I am fascinated by the blockchain world, and part of that fascination comes from witnessing how people boldly, and sometimes blithely, create stuff out of thin air.
Others react badly to this – “it’s not real” – but that reaction stems from a mistake about reality. After all, money, governments, law: they are all in the same boat. They only exist when we collectively believe in them.
In blockchain gaming (BG) what we are witnessing, and taking part in, is the birthing of new kinds of real things. There’s an inherent risk, though: fraud.
There are people who see an opportunity, in the absence of laws and regulations, to exploit belief.
We have three interesting case-studies here, none of whom have yet been brought to trial: Sam Bankman-Fried, Do Kwon, and Justin Sun. All three were in the news this week.
I’m looking forward to the Bankman-Fried Netflix series where they attempt to portray how a man could become so fiscally ungrounded as to pay himself more than $2b while running a business without an accounting department using a couple of Excel spreadsheets. Read
The Montenegro bust
Terraform’s founder Do Kwon was caught at the airport with fake papers, according to Montenegrin authorities. Kwon is interesting because he gave an interview while on the run, denying he was on the run.

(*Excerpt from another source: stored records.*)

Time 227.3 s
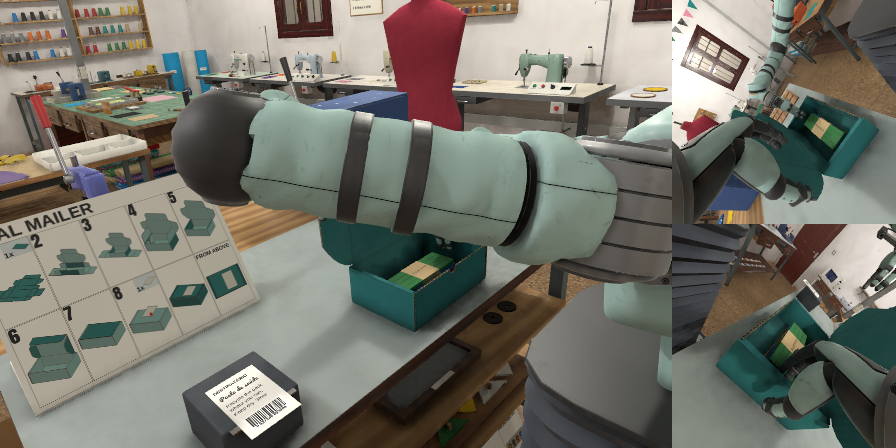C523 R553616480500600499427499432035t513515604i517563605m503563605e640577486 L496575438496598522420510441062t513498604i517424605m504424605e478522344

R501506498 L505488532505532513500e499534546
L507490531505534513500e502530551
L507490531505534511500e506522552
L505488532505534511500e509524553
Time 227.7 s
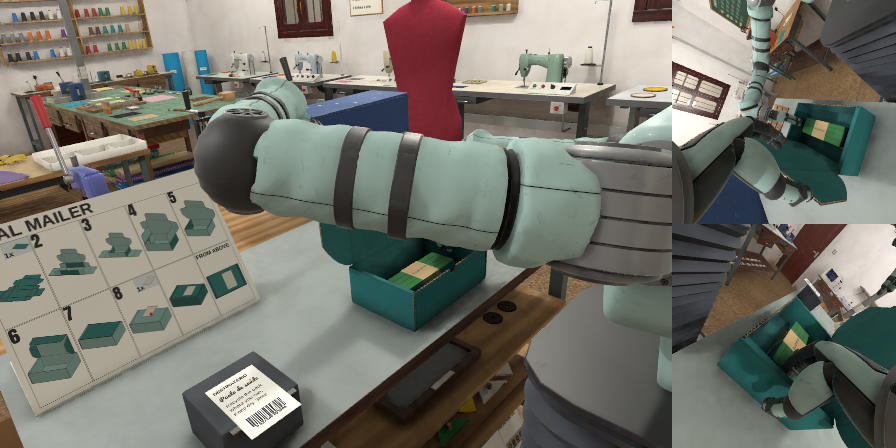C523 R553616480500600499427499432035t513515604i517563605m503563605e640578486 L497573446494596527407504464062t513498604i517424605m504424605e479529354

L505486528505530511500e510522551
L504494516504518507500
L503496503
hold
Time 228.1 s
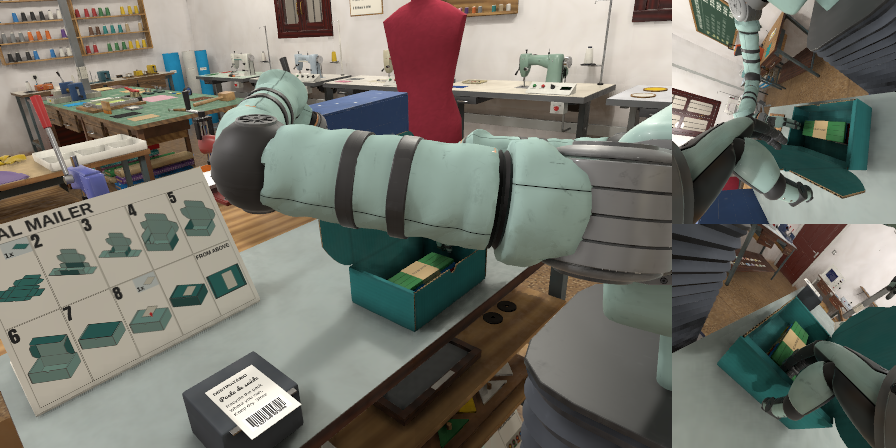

“Every time the location of where I live becomes known, it becomes almost impossible for me to live there.”
Must be why he studiously avoided turning himself in while zipping all over the world. Read
The really big news this week was that America’s Securities and Exchange Commission (SEC) charged Tron founder Justin Sun with issuing unregistered securities, the BTT and TRX tokens. He was also accused of “wash trading” – artificially inflating trade volumes by buying from himself – and paying celebrities to endorse the tokens without disclosing the financial incentive.
The case rests on the interpretation of the tokens as securities, an issue central to the crypto economy, and indeed to many games. If these crypto assets are securities, what of the tokens being used throughout the gaming industry to raise money and confer governance rights and other privileges on the holders?

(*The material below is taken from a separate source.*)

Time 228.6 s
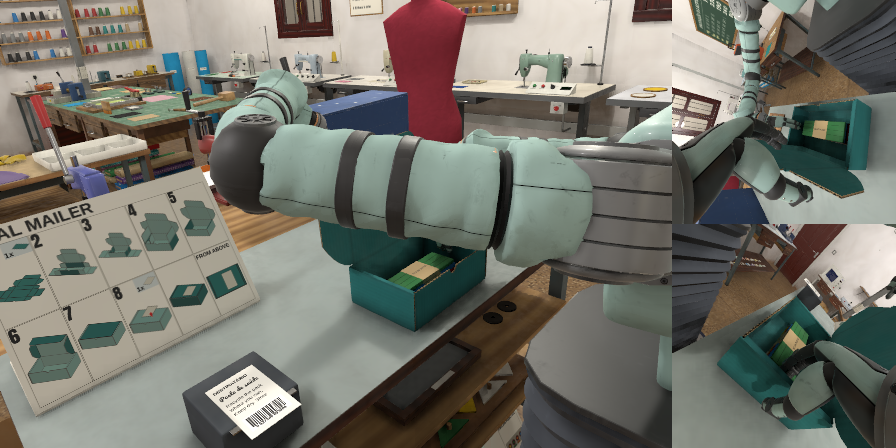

A broad interpretation of securities status would be like a wrecking ball running through the industry … yes, but wouldn’t that wrecking ball also pick up a few fraudsters along the way? Read
“We don’t use C-suite roles here. I’m the Lore Keeper.”
I sat down with Frank Cheng for an hour, and this is the result: an interview article that details the Apeiron founder’s beliefs and journey. I loved talking to Frank, because he’s not guarded and as opposed to the characters I mention above, he appears totally authentic. Some other choice quotes:
- “[Orange] is the one who sacks most of the people.”
- “Foonie Magus is a really random name we came up with.”
- “I was one of the top 50 players in StarCraft.”
- “I think we owned 2% of all Axies back then.”
- “10 million [players] is what I would call success.”
This interview will also form the basis for a Key Characters episode, but while we wait for that to come out I encourage you to take the time to read this piece. Read
Speaking of wash trading
Washing was one theory behind the sudden and dramatic decline of trading in Illuvium’s Illuvitar cards on March 16. Caveman covered the possibilities in this piece, but wanted to believe it was more to do with legitimate trading patterns than sleight of hand.
A final couple of thoughts from me: I have opined before about how BG has to move beyond believers, preaching to the converted. I still think that, but I also acknowledge that belief really must precede reality to make any of this work. Even at the risk of fraud.
The other thought, surveying the three men accused of illegal or predatory behaviour: fraud is probably not a binary state. It’s something you can slip into by degrees.